Looks good, minor style things but in general I like how it is done!
Thanks, im trying ^^
You gonna look into matrices as well?
If i find the time. Im not sure how well that can be done and what instructions already exsist that could help out. Also I still want look into #68, and i guess that could be combined
Thinking about speed and not about time management on my side this would be a massive improvement however: "4x4 matrix multiplication is 64 multiplications and 48 additions.

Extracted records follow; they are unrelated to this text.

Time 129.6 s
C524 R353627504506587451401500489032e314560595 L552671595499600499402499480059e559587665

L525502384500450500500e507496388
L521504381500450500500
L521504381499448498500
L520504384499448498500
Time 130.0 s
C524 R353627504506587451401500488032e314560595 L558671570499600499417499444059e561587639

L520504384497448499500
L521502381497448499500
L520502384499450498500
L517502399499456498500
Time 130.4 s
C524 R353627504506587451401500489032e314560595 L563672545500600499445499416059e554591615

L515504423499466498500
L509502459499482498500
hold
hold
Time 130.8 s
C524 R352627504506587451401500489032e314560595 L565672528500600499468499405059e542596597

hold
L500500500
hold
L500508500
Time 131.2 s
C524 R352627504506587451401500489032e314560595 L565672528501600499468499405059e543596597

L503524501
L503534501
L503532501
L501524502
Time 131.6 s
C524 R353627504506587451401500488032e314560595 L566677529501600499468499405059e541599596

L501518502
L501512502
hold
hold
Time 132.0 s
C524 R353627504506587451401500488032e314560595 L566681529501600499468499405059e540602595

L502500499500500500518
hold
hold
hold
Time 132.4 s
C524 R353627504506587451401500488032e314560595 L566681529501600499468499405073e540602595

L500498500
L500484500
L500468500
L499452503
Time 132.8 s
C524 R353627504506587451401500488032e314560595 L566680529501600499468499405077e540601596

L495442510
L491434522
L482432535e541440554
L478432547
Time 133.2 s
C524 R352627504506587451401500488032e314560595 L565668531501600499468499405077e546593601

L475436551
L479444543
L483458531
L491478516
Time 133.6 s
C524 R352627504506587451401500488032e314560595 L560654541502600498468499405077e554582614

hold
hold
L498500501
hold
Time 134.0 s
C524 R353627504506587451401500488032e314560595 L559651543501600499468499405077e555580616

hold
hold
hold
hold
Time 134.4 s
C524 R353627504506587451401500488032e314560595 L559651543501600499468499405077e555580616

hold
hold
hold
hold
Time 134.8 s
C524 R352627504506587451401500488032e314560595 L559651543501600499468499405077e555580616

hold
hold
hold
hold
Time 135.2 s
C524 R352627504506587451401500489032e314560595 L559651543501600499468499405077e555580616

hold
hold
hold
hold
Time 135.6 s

Using SSE this can be reduced to 16 multiplications and 12 additions (and 16 broadcasts)" http://stackoverflow.com/questions/18499971/efficient-4x4-matrix-multiplication-c-vs-assembly
One thing I wonder is if operations with scalars (vec3*float etc) should be vectorized. While the operation itself would speed up, as long as the numerical value is not const, the resulting code would almost always be slower because the scalar would have to be loaded into a vector beforehand.
The speedy way of doing a (any operation) multiplicaion would be to hold a (const?) vector somewhere and then do the operations. So doing
Vector!(float,4,true) scalar = 4.0;
Vector!(float,4,true) foo = 1234.01234;
Vector!(float,4,true) bar = 13.2434;
foo *= scalar;
bar *= scalar;
// ..... probably do this many times
would almost always result in faster code than if one would do
foo *= 4.0;
bar *= 4.0;
because the operator doesn't know if it operates on a const value or a variable. If there is a way to seperate them (detecting if a value is const), that it could be done though - I don't know how.